Earlier today, a friend helped me to understand a very important lesson about the memories that we carry with us from our childhood. As children, we don’t really know how important our day to day memories can become later in life. And we tend to remember what might seem to be odd little tidbits of information that are really unimportant. We don’t look up into an elderly grandparents eyes and try to store that look of unconditional love or wisdom, instead, we recall the smell of Grandpas pipe tobacco that was always in his shirt pocket. Or we recall the cheerful bright pink nail polish that Grandmother always wore. But these are the things that stand out in a child’s brain and make an impression. These are the things that we will think about as adults and know that they are actual memories of that special person whom we only got to know as a child.


I could spend days and days relating stories about my grandfather, but they are just other people’s memories that I have heard hundreds of times in my life. Grandpa passed before I was 5, and my true memories of him are very limited. But I know that his face was scruffy and scratched my cheek when I kissed him because it was hard for him to shave. And I can remember hearing his voice each time I am around a man who is wearing Aqua Velva aftershave because that is all he ever wore. The smell makes me smile because it reminds me of the special occasions that I shared with Grandpa like Thanksgiving and Easter Sunday. He always shaved and wore a white dress shirt on those special days.


As I have grown older, these memories have become much more important to me, even though they might seem irrelevant to anyone else. But these are the memories of a child and they are the only things that I have left of Grandpa. And I know that they are real and that he was a real person and not just someone that I heard about in a story. My memories help me to keep him alive in my heart and to keep that important connection that I shared with him alive as well.
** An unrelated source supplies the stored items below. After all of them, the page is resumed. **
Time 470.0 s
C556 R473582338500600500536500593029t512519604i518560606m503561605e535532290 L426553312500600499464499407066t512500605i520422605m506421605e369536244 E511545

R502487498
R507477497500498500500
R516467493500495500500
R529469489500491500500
And sometimes, it is important to carry these memories into adulthood so that we can then revisit them and learn from them. My son had a very strong memory of the smell of certain flowers from his childhood. And it wasn’t until just a few years ago that I even learned of the memory or what it meant to him. We were buying a centerpiece for a holiday meal and he eliminated one choice because it smelled like funeral flowers to him. And he made a strange face when he explained it to me, almost like he was a little boy again wrinkling his nose.


On the way home, we were talking more about his memories of those flowers and their smell and it occurred to me that he had been to a lot of family funerals as a child. We never hid death from him, so he was right beside us as we laid many aunts, uncles and grandparents to rest. And he associated that smell with funerals which he thought was a negative thing. The more we talked, the more he remembered the funerals and more importantly, who was there. Our discussion finally led him to “discovering” that showing that final respect to a loved one is something that is very important to him. He realized that it is the way he was raised, the way I was raised and the way all of our family was raised. It is a part of all of us and our past. But that was not something that he could understand or appreciate as a small child. As a grown man he needed to remember all of those events from his childhood to be able to understand their significance. And it was the smell of those flowers that helped him to learn from his own experiences as a child.
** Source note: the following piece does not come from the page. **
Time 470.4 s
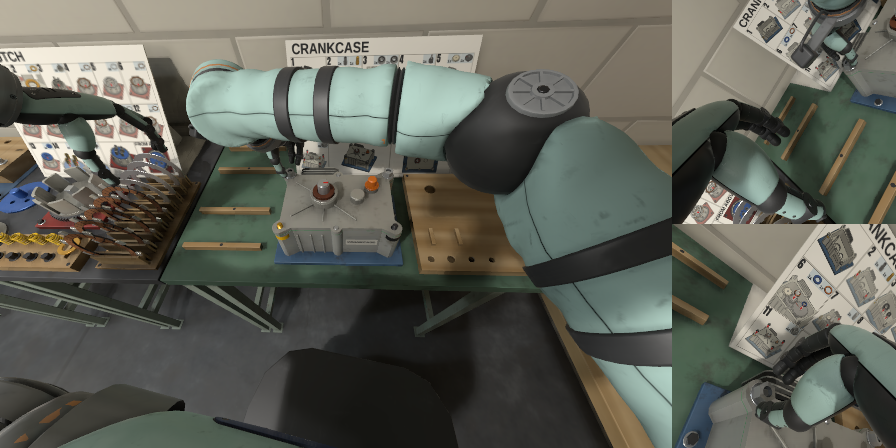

Today, I was reminded of how very important those early memories can be to connect us to our past and to loved ones we lost many years ago. It was also not lost on me that I am very much on the other side of that image now. And I should make every effort to share moments with loved ones to create lasting memories, not only for myself but for those who will share them long after I am gone. Each of us is only a tiny speck on the grand timeline of this world, but who we are and the impact that we have on others can continue on far past our life as we live on in the hearts of our loved ones.

4 thoughts on “Gifts From Childhood”

  1. Lovely post. Many want us to forget our past, or maybe just the bad ones. Good or bad, our past is a map that we can sometimes rely on to guide us into the future. Our past be a stepping stone, a source of strength, a handful of wisdom, a grenade, or a tsunami. We have the power to let our past hinder us or help us.
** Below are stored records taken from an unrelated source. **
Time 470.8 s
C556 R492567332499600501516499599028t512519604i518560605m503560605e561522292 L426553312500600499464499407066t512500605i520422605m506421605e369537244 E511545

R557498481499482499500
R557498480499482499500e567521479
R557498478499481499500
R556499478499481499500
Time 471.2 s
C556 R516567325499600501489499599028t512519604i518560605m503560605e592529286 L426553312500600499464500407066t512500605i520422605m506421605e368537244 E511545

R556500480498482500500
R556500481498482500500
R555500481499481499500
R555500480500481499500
    1. Kathy, I love reading these comments from others who appreciate your posts, especially this comment on this post I love, which validates what I have always felt. Making peace with the past as we age, harvesting lessons learned, forgiving self and others, is the path to nirvana!!!!! It does, sometimes, take a lifetime, to be able to do this is an authentic way as I’m finding out. A common metaphor is like peeling an onion, one layer at a time. xxxxoooo

      1. One of the best parts of my day is sitting down with a fresh cup of coffee to read the comments that I get here! I am still so amazed and in awe of all of the wonderful people who are sharing their kind words with me and joining me on this journey. It truly is my pleasure and honor to know each of these people.

    2. So true that our own perception will dictate how we view our future as well as the present and the past. We must look for the good in all three. Thank you, Annelise!